EigenTrust

EigenTrust helps networked peers measure the level of trust placed on one another in a peer-to-peer network. The core idea behind EigenTrust is that a person’s reputation is defined recursively by the people who trust that person, weighted by those people’s reputations.

As a baseline, you can trust your friends. This gives you a good starting point, but because each person only has so many friends, it’s too limited to make a reliable system for millions of users/peers in a network. As a next step, you can expand that by asking your friends who they trust, and weighing their opinions by how much you trust your friends.

The linear algebra behind EigenTrust — you can initialize a trust vector with a set of seed peers that you trust. And then you can keep multiplying that vector by a matrix that represents the pairwise trust judgments of all the peers in the network. This is a power method algorithm, and it converges to the principal eigenvector of the matrix. Eventually you get complete coverage over everyone connected to you, directly or indirectly - in just a single eigenvector calculation.

Local Trust (Reputation Graphs)

EigenTrust helps map trust from peer A to peer B in a graph. The primary input to EigenTrust is how much each peer directly trusts each other peer. These direct trust levels are called local trust values (LTVs), a function P(A, B) which translates to how much the peer A trusts peer B. Local Trust is not necessarily symmetric. Over the same set of interactions, A may trust B more than B trusts A. Hence, there are two local trust values: how much direct trust A places in B, and how much direct trust B places in A.

Context of Local Trust is important

The pairwise trust levels of peers need a related context. For example:

• Linear combination of engagement actions on a social network

• Tipping on an app to reward quality content

• Onchain token transfers

• Graphical NFT activities and ownership

• Peer attestations for being a reputable software developer

These contextual axes bear higher fidelity to specific activities than, say, a simple follower-based pairwise trust, and in general cater much better to users’ interests. We encourage developers to try to bring topical/fine-grained reputation graph data as well as more general/coarse-grained data.

Modeling Distrust

By default, EigenTrust revolves around degrees of trust above the neutral trust level: A local trust level of 0, for example, indicates a peer places the default amount of trust that they would in any other random peer in the network with which they have had no interaction at all. Trust levels cannot be negative; negative trusts are clipped at zero. This implements the untrusted-by-default model; the original EigenTrust research paper shows that this model is effective, for example, in detecting and thwarting Sybil attacks—a common use case for EigenTrust.

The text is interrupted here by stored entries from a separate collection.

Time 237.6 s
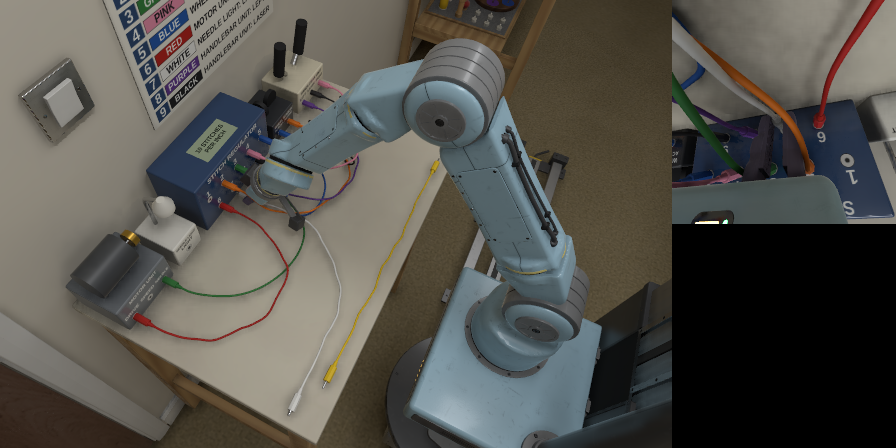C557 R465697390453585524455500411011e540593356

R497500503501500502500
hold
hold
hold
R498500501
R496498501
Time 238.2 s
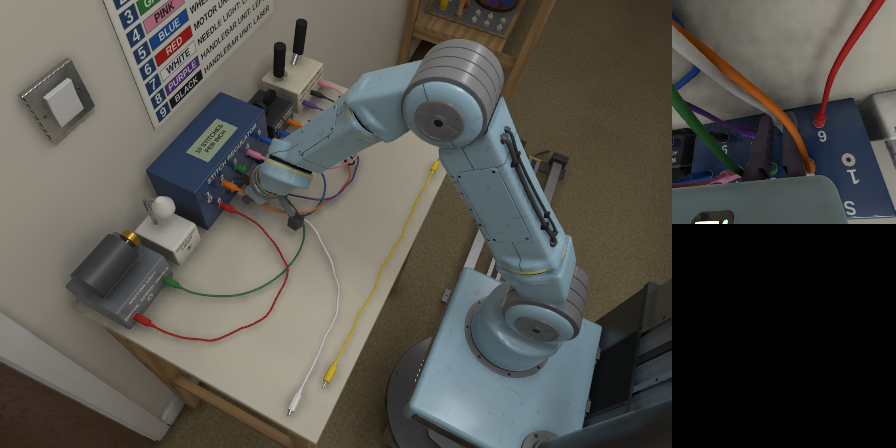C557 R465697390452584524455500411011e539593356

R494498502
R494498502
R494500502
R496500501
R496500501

If an application does need a way of expressing/calculating the level of distrust below the neutral trust level, ex: where a somewhat-trusted-by-default model is needed, developers may want to experiment with the positive/negative karma model, where two EigenTrust scores are computed: One that revolves around trust above the neutral trust (zero is neutral trust, above zero is positive trust), and another below the neutral trust (zero is neutral trust, above zero is negative trust). Then the resulting scores may be combined to calculate the final trust score.

Seed Trust

EigenTrust lets applications or services calculate trust scores tailored for a specific peer. For example, the trust opinions of peer’s immediate network neighbors and vicinity may matter more to the peer. Also, services may place context-specific trust in certain peers, e.g. those who share a common and/or clandestine relationship with the service.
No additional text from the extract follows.